Turkish Odyssey
- Author: Şerif Yenen
- Language: English
- Genre: Guidebook
- Publication date: September 1998
- Publication place: Turkey
- Media type: Print
- Pages: 560
- ISBN: 978-975-94638-0-9

= Turkish Odyssey =

Turkish Odyssey, A Cultural Guide to Turkey is a guidebook written by Şerif Yenen, it is the “first guidebook of Turkey ever written by a Turk”.

The book has been translated into multiple languages and its various editions are used in academia. A comprehensive, revised, and expanded three-volume edition was released in 2025.

== Publication History ==
The first English edition was published in September 1998 (ISBN 978-975-94638-0-9). A multimedia version supplemented with a CD-ROM was released in 2001 (ISBN 975-96953-0-8).

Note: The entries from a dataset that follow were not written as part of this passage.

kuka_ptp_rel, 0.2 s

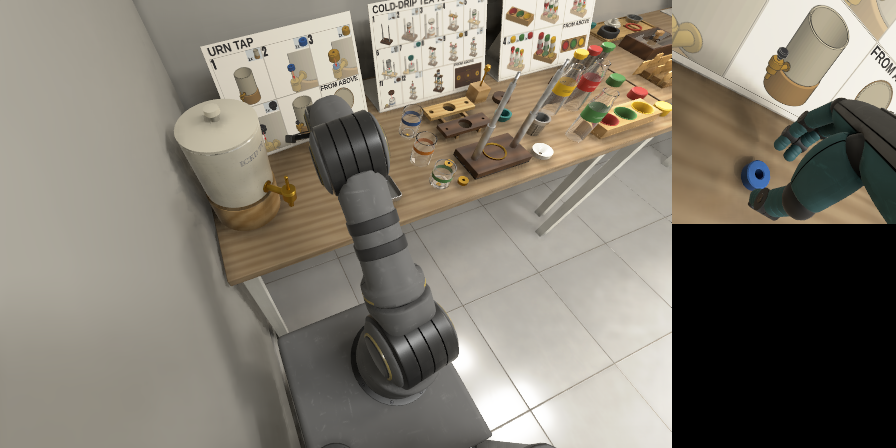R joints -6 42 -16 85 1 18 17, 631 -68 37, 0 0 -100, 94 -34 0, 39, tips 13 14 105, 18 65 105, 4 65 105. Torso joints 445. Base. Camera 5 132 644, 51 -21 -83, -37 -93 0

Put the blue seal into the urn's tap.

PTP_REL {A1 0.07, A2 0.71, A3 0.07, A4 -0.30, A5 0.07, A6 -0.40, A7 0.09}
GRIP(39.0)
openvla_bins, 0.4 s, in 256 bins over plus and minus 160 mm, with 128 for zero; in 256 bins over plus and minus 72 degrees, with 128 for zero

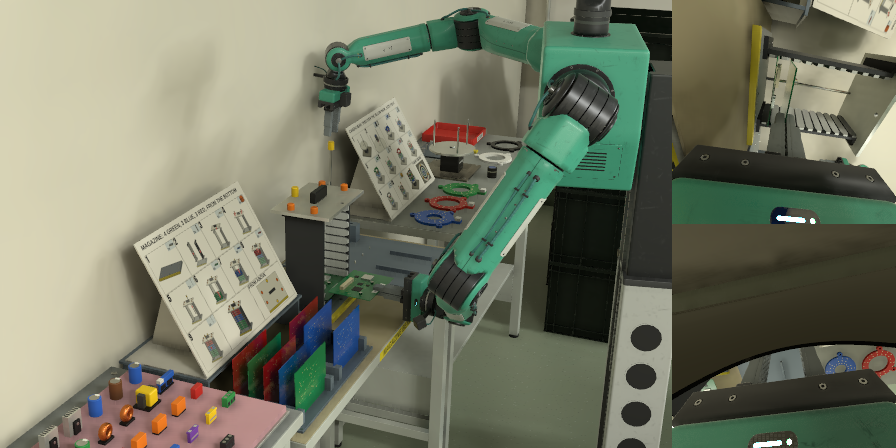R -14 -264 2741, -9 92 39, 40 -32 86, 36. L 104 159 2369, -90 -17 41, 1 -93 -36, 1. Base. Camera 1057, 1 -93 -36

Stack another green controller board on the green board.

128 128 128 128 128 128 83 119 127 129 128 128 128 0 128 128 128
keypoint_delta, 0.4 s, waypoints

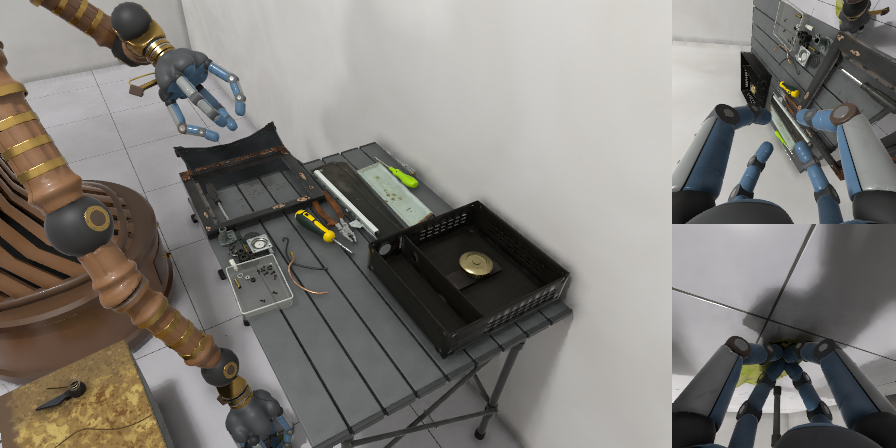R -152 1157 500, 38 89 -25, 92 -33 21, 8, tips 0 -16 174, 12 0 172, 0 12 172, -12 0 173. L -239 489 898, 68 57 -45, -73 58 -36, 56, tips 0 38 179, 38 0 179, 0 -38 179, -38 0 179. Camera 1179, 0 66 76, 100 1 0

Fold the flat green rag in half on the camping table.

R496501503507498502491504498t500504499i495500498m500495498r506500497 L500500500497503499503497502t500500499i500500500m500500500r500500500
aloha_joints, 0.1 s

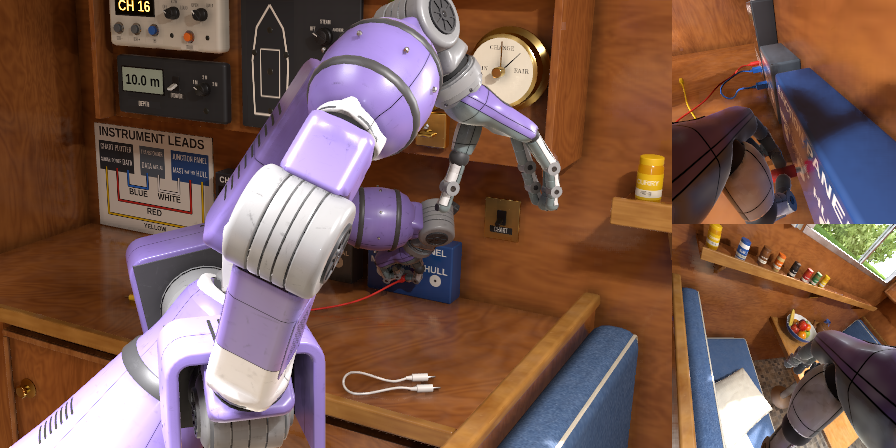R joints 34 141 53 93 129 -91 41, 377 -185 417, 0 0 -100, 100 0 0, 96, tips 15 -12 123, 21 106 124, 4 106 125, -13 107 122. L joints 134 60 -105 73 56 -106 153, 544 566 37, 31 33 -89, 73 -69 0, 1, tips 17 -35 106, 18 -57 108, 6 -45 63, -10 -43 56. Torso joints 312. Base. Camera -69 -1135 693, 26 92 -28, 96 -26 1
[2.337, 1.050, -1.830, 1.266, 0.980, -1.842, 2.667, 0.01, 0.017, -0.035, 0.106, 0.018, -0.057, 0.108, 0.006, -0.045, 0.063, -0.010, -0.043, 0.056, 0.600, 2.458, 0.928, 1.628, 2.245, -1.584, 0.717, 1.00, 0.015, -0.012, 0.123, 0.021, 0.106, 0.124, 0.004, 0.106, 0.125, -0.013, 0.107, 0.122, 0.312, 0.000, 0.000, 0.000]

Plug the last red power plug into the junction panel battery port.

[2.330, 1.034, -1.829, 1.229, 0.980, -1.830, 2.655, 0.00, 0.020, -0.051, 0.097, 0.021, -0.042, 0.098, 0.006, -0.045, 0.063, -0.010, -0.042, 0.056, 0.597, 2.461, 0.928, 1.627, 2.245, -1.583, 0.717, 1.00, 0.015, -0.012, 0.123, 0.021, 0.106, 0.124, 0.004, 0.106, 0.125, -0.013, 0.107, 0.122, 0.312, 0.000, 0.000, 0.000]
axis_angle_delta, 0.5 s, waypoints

The work has been translated into several other languages, including:
- Turkish: Anadolu Destanı, Türkiye Gezi Rehberi (ISBN 978-975-94638-1-6)
- Italian: In Turchia, Un Viaggio nella Cultura Anatolica (ISBN 975-96953-1-6)
- German: Die Türkische Odyssee, Ein Kulturreiseführer für die Türkei (ISBN 978-975-96953-2-3)

In 2022, an updated and revised print edition of the Turkish version, Anadolu Destanı, was released by Alfa Yayınları (ISBN 978-625-449-597-7).

In 2025, Yenen published a comprehensive, revised, and expanded three-volume boxed set titled Turkish Odyssey: A Cultural Guide to Türkiye (ISBN 978-605-74625-7-2).

== Academic Use ==
The guidebook is used as a textbook or is on suggested reading lists at several universities for courses on tourism and Anatolian civilizations.